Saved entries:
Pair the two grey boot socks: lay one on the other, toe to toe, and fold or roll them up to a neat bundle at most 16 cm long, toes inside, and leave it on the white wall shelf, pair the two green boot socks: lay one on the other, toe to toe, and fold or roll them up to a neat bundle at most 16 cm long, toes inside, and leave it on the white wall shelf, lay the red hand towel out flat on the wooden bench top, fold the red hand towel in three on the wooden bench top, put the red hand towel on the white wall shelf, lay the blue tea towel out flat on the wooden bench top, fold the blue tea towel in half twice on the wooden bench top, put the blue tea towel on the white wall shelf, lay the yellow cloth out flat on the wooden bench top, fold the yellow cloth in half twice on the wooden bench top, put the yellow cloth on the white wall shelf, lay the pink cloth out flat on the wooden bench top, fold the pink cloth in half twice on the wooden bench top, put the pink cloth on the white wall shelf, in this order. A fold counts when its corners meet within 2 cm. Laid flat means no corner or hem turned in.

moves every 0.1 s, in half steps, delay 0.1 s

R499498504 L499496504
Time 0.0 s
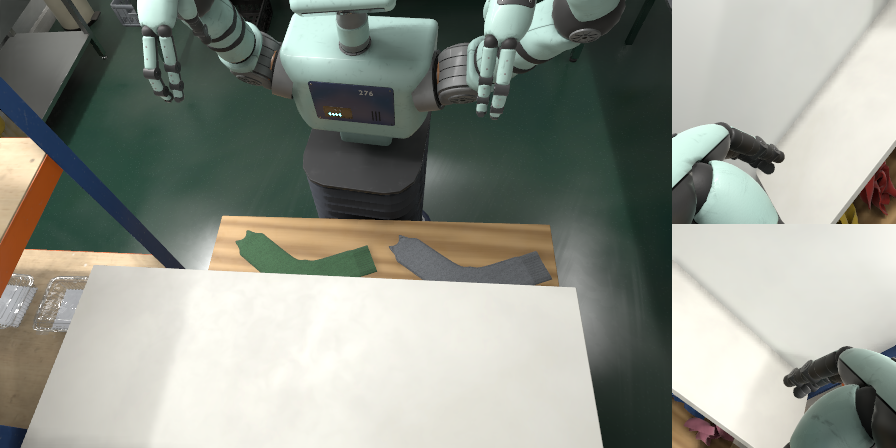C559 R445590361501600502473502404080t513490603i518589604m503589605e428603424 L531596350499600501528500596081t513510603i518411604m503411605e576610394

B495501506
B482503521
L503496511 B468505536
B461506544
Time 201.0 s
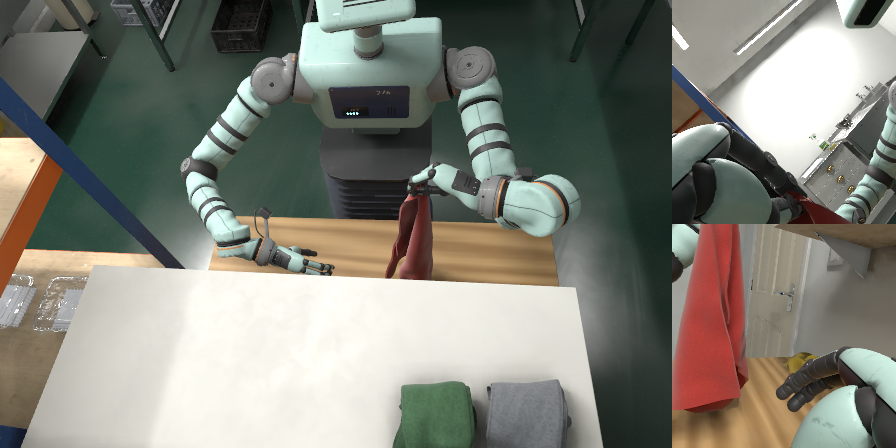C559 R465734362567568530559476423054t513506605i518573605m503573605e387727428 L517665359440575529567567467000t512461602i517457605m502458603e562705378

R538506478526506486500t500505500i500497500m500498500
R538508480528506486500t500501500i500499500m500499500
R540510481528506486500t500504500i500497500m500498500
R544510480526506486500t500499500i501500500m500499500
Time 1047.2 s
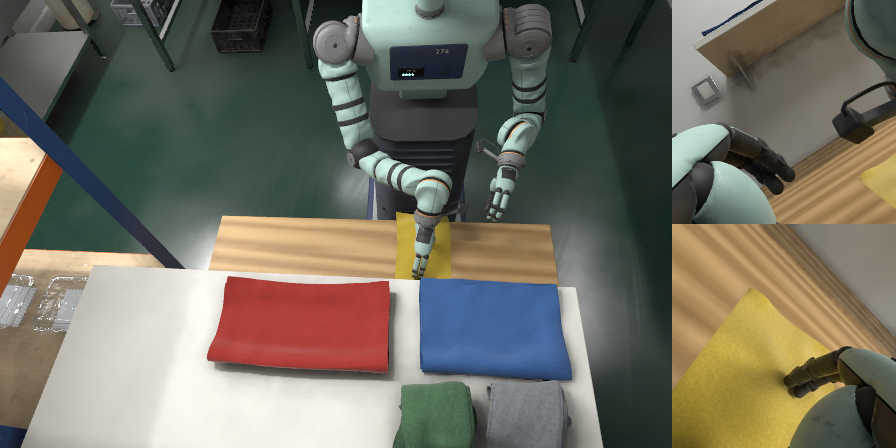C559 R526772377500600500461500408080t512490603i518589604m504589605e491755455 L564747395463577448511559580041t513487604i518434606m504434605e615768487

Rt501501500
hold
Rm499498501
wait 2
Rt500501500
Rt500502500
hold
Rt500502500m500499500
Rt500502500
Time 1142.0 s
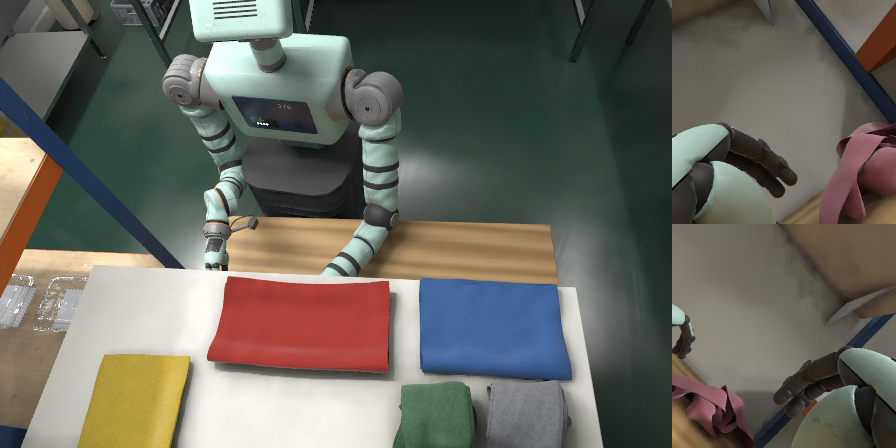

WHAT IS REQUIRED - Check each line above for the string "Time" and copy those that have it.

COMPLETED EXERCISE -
Time 0.0 s
Time 201.0 s
Time 1047.2 s
Time 1142.0 s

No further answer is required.